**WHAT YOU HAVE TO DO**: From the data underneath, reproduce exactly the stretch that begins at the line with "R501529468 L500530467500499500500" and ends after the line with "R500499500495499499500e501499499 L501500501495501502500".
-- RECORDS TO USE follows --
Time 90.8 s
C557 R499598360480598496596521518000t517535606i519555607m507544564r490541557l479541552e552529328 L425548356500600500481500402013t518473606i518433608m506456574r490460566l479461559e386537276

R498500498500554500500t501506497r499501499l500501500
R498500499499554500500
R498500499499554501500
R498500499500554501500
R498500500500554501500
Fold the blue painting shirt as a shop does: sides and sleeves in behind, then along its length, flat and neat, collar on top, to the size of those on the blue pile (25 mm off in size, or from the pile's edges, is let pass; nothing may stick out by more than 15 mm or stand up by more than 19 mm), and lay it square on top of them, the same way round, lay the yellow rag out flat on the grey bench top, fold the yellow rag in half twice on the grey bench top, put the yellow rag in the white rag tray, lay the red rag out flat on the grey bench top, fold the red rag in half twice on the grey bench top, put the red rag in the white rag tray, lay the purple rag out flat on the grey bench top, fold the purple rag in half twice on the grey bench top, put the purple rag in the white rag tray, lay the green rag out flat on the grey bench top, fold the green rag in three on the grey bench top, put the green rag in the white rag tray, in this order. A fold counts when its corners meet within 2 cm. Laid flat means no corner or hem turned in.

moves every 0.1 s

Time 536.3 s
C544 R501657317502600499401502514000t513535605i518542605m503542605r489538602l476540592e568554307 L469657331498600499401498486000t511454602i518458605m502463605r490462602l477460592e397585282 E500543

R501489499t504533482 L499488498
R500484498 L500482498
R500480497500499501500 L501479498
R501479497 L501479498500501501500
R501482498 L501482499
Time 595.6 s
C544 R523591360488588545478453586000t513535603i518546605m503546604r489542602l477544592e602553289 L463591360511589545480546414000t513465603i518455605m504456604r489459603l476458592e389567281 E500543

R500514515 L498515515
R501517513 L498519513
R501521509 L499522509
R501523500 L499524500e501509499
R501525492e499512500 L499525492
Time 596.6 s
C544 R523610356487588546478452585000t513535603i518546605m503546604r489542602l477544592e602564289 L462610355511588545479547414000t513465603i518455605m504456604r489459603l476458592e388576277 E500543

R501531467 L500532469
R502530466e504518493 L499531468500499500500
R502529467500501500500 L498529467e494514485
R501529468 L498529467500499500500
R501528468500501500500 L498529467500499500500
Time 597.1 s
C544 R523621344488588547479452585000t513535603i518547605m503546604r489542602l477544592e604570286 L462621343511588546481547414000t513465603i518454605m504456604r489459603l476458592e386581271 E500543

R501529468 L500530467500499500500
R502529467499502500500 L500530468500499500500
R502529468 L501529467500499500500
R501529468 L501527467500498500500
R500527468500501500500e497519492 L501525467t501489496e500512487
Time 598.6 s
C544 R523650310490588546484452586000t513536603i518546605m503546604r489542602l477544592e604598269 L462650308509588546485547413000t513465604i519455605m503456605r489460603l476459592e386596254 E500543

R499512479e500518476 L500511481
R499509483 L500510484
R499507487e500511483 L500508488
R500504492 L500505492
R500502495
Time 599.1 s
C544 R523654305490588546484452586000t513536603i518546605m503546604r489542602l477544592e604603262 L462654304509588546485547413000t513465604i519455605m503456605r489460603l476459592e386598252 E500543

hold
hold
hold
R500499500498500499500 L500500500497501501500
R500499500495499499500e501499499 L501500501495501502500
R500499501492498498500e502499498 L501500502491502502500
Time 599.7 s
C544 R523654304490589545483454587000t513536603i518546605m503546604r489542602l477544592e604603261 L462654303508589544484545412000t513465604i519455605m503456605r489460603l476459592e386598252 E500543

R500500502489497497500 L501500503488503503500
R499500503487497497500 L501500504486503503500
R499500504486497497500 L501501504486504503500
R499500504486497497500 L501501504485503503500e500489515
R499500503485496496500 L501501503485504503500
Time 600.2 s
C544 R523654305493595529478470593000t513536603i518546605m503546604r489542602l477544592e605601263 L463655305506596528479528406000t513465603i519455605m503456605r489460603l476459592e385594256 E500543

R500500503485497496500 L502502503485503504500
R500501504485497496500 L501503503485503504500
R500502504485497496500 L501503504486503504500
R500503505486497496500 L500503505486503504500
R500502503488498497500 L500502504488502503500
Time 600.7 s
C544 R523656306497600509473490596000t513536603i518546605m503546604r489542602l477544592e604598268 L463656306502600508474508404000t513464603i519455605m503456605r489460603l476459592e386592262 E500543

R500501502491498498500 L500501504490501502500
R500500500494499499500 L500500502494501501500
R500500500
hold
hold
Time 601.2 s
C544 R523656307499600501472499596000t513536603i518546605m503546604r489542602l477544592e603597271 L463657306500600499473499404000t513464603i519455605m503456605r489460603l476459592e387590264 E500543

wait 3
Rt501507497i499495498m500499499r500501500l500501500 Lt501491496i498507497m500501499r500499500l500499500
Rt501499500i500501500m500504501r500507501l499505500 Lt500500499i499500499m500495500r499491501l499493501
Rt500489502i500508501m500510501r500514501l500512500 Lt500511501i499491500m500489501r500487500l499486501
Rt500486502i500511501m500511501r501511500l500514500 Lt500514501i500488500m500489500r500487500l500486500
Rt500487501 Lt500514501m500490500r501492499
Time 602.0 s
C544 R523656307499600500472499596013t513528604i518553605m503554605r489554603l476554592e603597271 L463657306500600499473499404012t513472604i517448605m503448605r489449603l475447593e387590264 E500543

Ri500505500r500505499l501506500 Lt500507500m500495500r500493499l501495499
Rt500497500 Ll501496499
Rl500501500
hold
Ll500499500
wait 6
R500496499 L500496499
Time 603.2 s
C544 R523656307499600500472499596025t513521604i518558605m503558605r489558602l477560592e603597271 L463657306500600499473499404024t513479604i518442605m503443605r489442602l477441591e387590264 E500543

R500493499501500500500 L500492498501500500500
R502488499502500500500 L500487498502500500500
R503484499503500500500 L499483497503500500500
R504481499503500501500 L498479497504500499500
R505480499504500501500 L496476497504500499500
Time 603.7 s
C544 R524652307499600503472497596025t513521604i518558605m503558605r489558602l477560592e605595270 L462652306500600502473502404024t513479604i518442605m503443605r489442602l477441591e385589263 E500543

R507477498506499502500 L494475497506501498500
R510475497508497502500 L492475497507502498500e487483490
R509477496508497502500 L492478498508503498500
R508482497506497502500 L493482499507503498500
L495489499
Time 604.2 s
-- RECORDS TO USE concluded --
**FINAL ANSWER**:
R501529468 L500530467500499500500
R502529467499502500500 L500530468500499500500
R502529468 L501529467500499500500
R501529468 L501527467500498500500
R500527468500501500500e497519492 L501525467t501489496e500512487
Time 598.6 s
C544 R523650310490588546484452586000t513536603i518546605m503546604r489542602l477544592e604598269 L462650308509588546485547413000t513465604i519455605m503456605r489460603l476459592e386596254 E500543

R499512479e500518476 L500511481
R499509483 L500510484
R499507487e500511483 L500508488
R500504492 L500505492
R500502495
Time 599.1 s
C544 R523654305490588546484452586000t513536603i518546605m503546604r489542602l477544592e604603262 L462654304509588546485547413000t513465604i519455605m503456605r489460603l476459592e386598252 E500543

hold
hold
hold
R500499500498500499500 L500500500497501501500
R500499500495499499500e501499499 L501500501495501502500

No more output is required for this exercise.